Tomás había pensado en varias reacciones posibles para su propuesta: que el deuterio fuese algo sagrado para ellos, que no compartieran la idea de comerciar con seres de otros mundos y hasta que el Gobernante decidiera encerrarlos en un zoológico para tenerlos como prueba de su descubrimiento. Ocultó sus inseguridades bajo una máscara de certeza e hizo su propuesta.

— Necesitamos un gas llamado deuterio. Localizamos un yacimiento que se encuentra unos metros debajo de su territorio. Lo que queremos pedirle es su permiso para extraerlo.

Faerig-Er-Dowe-Er-Gutara-Er-Goragan-Er-Dowe se quedó pensativo. Tomás comenzó a temer lo peor, pero logró disimularlo.
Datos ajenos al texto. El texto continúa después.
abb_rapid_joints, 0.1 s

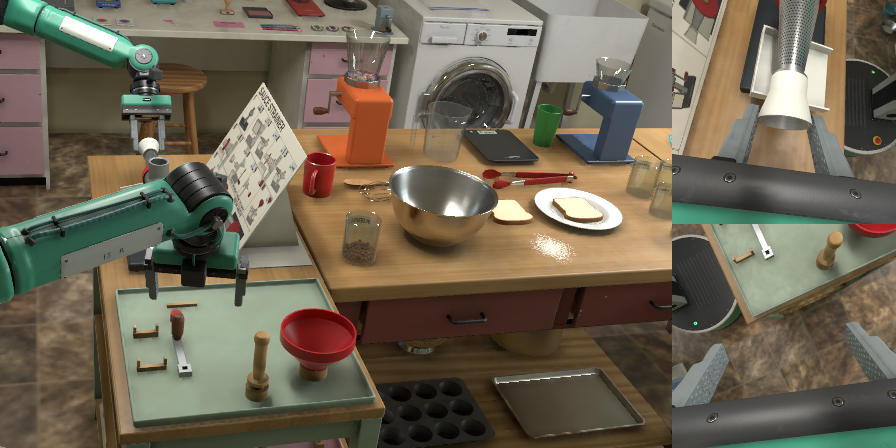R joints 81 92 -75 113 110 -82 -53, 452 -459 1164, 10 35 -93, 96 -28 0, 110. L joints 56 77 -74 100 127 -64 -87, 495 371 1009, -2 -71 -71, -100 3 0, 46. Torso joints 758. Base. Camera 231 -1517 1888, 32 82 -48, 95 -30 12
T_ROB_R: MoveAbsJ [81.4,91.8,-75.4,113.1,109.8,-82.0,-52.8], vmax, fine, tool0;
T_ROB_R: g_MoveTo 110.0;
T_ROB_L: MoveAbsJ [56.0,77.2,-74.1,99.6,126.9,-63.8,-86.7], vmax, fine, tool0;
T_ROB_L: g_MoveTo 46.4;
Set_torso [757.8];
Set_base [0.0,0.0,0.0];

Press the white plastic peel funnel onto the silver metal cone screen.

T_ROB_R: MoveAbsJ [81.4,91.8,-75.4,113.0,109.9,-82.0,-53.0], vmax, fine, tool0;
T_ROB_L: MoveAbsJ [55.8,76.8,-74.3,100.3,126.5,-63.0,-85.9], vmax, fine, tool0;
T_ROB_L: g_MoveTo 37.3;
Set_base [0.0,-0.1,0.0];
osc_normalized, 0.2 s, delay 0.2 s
— ¿Deuterio? — Preguntó. Tomás recordó al rey espartano en una película, preguntando "¿Agua y tierra?", justo antes de arrojar al mensajero al pozo. Un escalofrío le abrió la espalda a la mitad.

— Deuterio. — Afirmó Tomás.

El Gobernante lo miró fijo. Luego sonrió. Finalmente lanzó una fuerte carcajada. Los humanos cruzaron miradas de estupefacción.

— ¡Perdón, mis amigos! — Faerig-Er-Dowe-Er-Gutara-Er-Goragan-Er-Dowe se obligó a dejar de reír. — ¡Es que realmente me parece un trato poco justo! ¡Cambiarán para siempre a nuestro mundo, y a cambio nos piden un recurso que para nosotros es inútil! ¡Esto no es justo para ustedes! ¡Les propongo conversarlo mientras comemos algo! ¡Seguramente estarán hambrientos, después de semejante travesía!

Tomás estaba a punto de aceptar, cuando Enrique lo interrumpió.

— ¡Señor Gobernante, esa es la mejor idea que escuché desde que llegamos a su mundo!

Y todos rieron.

Aquella fue la última vez que Enrique rió con ganas en mucho tiempo.